In the film, Stein plays a game of “Who’s on First?” with evolutionist Michael Ruse over how life may have arisen on the backs of crystals, as Ruse suggested. Ruse’s circular reasoning finally causes him to concede that he doesn’t know the answer as to what the catalyst for life was. His, too, is a faith position. He has admitted as much lately, calling evolution a philosophical belief. So the question remains: Whose faith position holds more water?

Rennie of Scientific American wrote: “‘We don’t know yet’ is what defines the fruitful frontier of science; it is what directs scientists’ curiosity and motivates them to spend years on research. Research starts where knowledge and certainty drop off. It’s one of the many ironies of Expelled that Ben Stein says he wants this movie to free people to ask questions about science, but the ID theories he defends would close off inquiry with nonanswers.”

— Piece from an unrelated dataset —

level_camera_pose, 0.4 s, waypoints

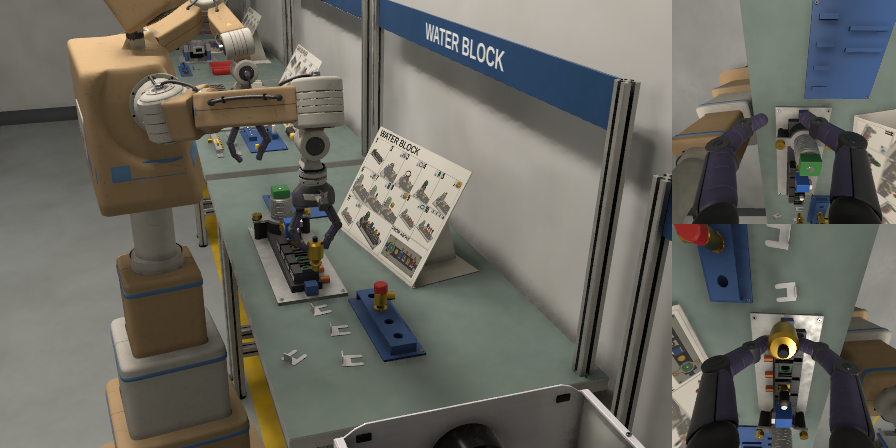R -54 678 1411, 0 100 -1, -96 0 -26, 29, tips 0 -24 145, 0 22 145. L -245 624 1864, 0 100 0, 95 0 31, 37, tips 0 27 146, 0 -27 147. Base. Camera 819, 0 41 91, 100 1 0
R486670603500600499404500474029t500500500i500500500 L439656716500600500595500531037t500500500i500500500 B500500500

Rennie claims “mountains of evidence” for evolution while dismissing ID as a “smattering of vanity-press pamphlets.”

Mathematician and philosopher William Dembski of Southwestern Seminary, who appears in the film, told the TEXAN in an e-mail: “John Rennie’s review of ‘Expelled’ for Scientific American illustrates the very intolerance for freedom of inquiry and expression that Ben Stein unmasks in his film? Materialistic approaches to life’s origin have failed. In Rennie’s words, they constitute ‘nonanswers'” while “intelligent design promises to do far better than Rennie’s atheistic approach to science, and certainly can’t do worse.”

By the way, Dembski’s resume includes postdoctoral work in math at that watered-down excuse for an academic institution called M.I.T. At the University of Chicago he earned a doctorate in math and did advanced study in physics. At Princeton, he earned a master of divinity in its theological school and did post-grad work in computer science. From the University of Illinois at Chicago he holds an M.S. in statistics and a Ph.D. in philosophy. He has held prestigious National Science Foundation graduate and postdoctoral fellowships also.

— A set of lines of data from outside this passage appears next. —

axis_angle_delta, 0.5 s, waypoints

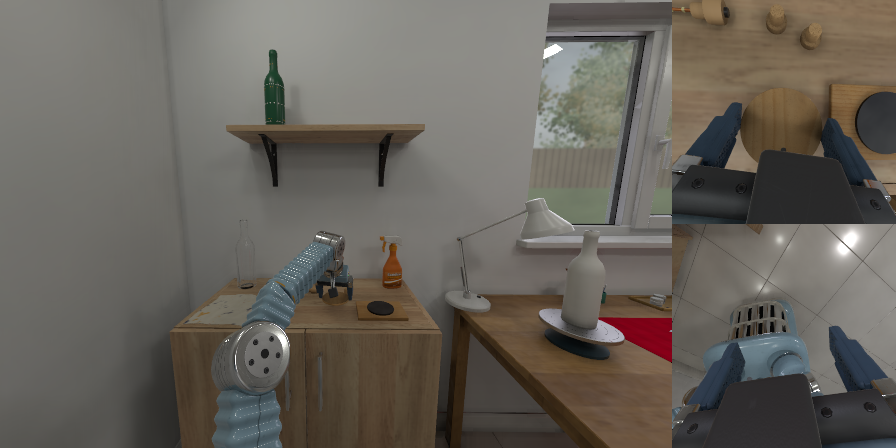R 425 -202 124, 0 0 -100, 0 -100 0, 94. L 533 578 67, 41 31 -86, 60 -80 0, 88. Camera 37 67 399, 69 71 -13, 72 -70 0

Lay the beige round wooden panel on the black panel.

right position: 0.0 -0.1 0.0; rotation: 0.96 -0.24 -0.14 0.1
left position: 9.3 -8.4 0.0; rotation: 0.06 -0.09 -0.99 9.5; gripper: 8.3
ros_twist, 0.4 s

Another “anti-intellectual crank,” Baylor distinguished professor of engineering Robert Marks, in responding to the Scientific American’s critique, said “the idea of ID is not to ‘close off inquiry’ but to broaden the frontier of investigation with a richer set of possibilities.”

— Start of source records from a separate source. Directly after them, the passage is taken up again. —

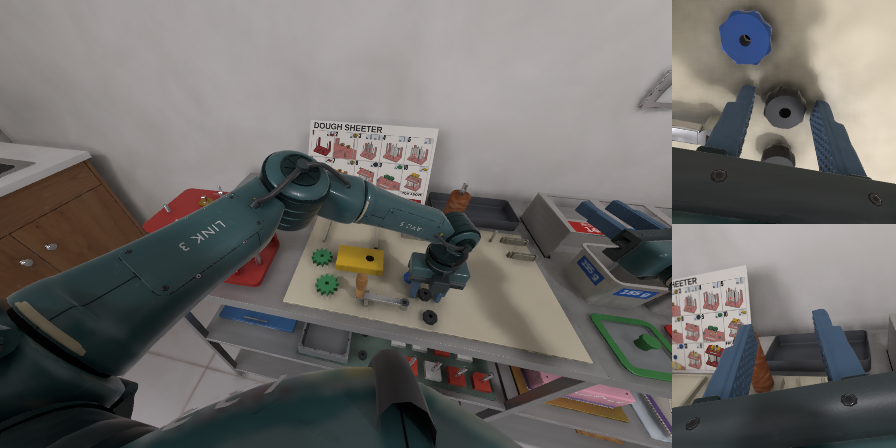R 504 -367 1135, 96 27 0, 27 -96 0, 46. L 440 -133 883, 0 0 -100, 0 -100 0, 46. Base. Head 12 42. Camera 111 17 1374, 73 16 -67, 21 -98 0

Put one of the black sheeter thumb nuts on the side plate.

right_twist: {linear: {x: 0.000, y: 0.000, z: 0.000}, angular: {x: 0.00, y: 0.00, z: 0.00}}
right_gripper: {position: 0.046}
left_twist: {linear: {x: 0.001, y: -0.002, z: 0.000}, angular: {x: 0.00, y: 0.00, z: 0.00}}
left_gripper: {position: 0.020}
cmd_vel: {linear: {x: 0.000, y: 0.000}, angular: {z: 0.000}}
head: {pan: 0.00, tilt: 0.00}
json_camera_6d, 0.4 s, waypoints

Imagine if one has committed his life’s work to a Darwinian or neo-Darwinian explanation of biology, only to hear what he feared all along might be true: Absurdly improbable luck and eons of time–even hundreds of millions of years–won’t do. The improbability is too great and becoming greater with each day’s findings.

The human tendency is to fight back as if one’s years of primary research, publications and career depended on it. And that has been the typical response in the last 15 years or son as ID has ascended as a viable challenge to materialist orthodoxy.

As Dembski has written, this film will not change hardened minds, but hopefully it will embolden future scientists and thinkers to engage the evidence and follow it where it leads. This fight is about preserving honest inquiry and freedom of conscience in a free marketplace of ideas, and the worldview implications of this debate play out in the bioethics questions of our day. Baptists should care deeply about this.

As Christians, we should also rejoice that ID raises, without attempting to answer, the deeper question of “Who or what designed all this?” From that starting point, we are a step forward in engaging honest seekers in the marketplace and across the back fence with well-reasoned answers to the deepest questions.